Scaling to millions
Notes for bots in the hundreds of thousands to millions of guilds, run as many cluster processes. This builds on Gateway and sharding and Caching and memory.
Notes for bots in the hundreds of thousands to millions of guilds, run as many cluster processes. This builds on Gateway and sharding and Caching and memory.
The core problem: cross-cluster duplication
Each cluster is a separate Node process with its own heap. A user who is in guilds spread across many clusters is cached once per cluster, so a popular user can sit in many heaps at once. JavaScript heaps cannot be shared between processes, so the library cannot dedupe this on its own. A shared external store (Redis) is the only way to hold one copy fleet-wide.
The catch: Athena's cache is synchronous (gateway dispatch, permission math, and event construction all call .get() and cannot await). So Redis cannot transparently back .get(). The supported pattern keeps a bounded hot set in heap and resolves misses asynchronously.
The pattern
- Cap each cluster's heap with a bounded hot set.
- Write every seen record through to a shared Redis, keyed so all clusters share one copy.
- Resolve on demand with async accessors: hot set, then Redis, then REST.
import Redis from 'ioredis';
import { Client, RedisCacheStore, RemoteBackedCollection, User, Member } from 'athena';
const store = new RedisCacheStore(new Redis(process.env.REDIS_URL), {
prefix: 'zira:', // share the SAME prefix across all clusters to dedupe
ttlSeconds: 86_400, // optional expiry
updateTTLOnGet: true // optional sliding expiration
});
const client = new Client(token, {
cache: {
remoteStore: store,
users: () => new RemoteBackedCollection(User, 50_000, store, 'user'),
members: (guild) => new RemoteBackedCollection(Member, 50_000, store, `member:${guild.id}`)
}
});Then resolve through the tiers instead of synchronous .get():
const user = await client.fetchUser(userID); // hot set -> Redis -> REST
const member = await guild.fetchMember(userID); // hot set -> Redis -> RESTRemoteBackedCollection write-throughs the raw payload on add (fire-and-forget, never blocking dispatch) and reconstructs it on fetch. client.users.get() / guild.members.get() still work but see only the local hot set.
Net effect: per-process heap drops from "everything" to a bounded hot set, with one shared copy in Redis. For a reaction-role workload, the access pattern (a reaction arrives, look up the member, toggle a role) is already async, so awaiting a fetch fits naturally.
The store contract
RedisCacheStore is a thin adapter over a client matching RedisLike (get, set, del, optional expire, mget, scan). Athena pulls in no Redis dependency itself; you pass your own client. It uses plain GET/SET so it works on vanilla Redis (no modules required).
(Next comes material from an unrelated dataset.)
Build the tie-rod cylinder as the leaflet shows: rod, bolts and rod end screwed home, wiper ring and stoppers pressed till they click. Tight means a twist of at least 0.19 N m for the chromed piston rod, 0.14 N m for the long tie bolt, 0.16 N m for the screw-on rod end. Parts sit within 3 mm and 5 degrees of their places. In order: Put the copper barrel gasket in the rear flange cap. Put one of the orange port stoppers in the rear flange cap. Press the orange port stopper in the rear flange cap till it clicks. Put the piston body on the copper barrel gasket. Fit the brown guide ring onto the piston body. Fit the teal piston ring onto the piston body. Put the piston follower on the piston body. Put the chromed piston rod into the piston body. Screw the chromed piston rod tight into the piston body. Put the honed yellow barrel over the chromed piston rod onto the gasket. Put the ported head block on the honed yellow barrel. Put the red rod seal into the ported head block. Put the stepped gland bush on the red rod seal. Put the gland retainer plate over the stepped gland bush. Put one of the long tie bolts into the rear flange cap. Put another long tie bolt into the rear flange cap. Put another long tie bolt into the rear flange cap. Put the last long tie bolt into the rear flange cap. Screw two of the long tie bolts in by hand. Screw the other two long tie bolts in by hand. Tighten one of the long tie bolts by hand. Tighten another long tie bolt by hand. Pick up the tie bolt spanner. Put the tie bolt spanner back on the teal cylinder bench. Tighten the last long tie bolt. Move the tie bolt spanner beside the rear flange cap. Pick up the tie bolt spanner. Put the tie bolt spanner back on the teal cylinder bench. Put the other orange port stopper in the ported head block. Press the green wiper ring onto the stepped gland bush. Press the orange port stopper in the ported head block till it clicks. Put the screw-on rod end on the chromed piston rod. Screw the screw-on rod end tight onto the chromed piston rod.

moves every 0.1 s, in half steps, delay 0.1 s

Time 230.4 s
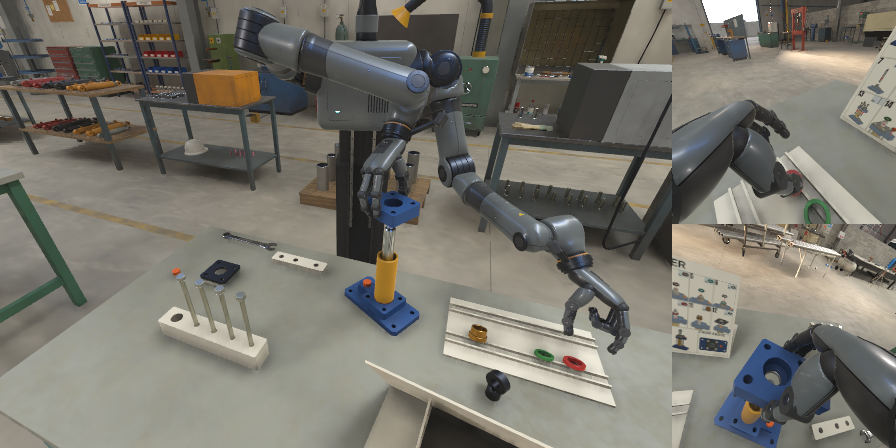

To use a different backend (SQL, Memcached, HTTP), implement RemoteCacheStore:
interface RemoteCacheStore {
getEntity(namespace: string, id: string): Promise<string | null>;
getEntities(namespace: string, ids: string[]): Promise<Array<string | null>>;
getAllEntities(namespace: string): Promise<string[]>;
setEntity(namespace: string, id: string, value: string, ttlSeconds?: number): Promise<void>;
removeEntity(namespace: string, id: string): Promise<void>;
}Env-gated lean mode
Gate the aggressive configuration behind your own env var so only large clusters opt in and every other deployment keeps defaults:
const lean = process.env.ATHENA_LEAN === '1';
const store = lean ? new RedisCacheStore(redis, { prefix: 'zira:' }) : undefined;
new Client(token, {
intents,
cache: lean
? {
remoteStore: store,
users: () => new RemoteBackedCollection(User, 50_000, store!, 'user'),
members: (g) => new RemoteBackedCollection(Member, 50_000, store!, `member:${g.id}`),
voiceStates: () => new NullCollection(VoiceState),
stageInstances: () => new NullCollection(StageInstance)
}
: undefined
});Operational guidance
- Size the hot set so active guilds stay resident; cold lookups hit Redis or REST.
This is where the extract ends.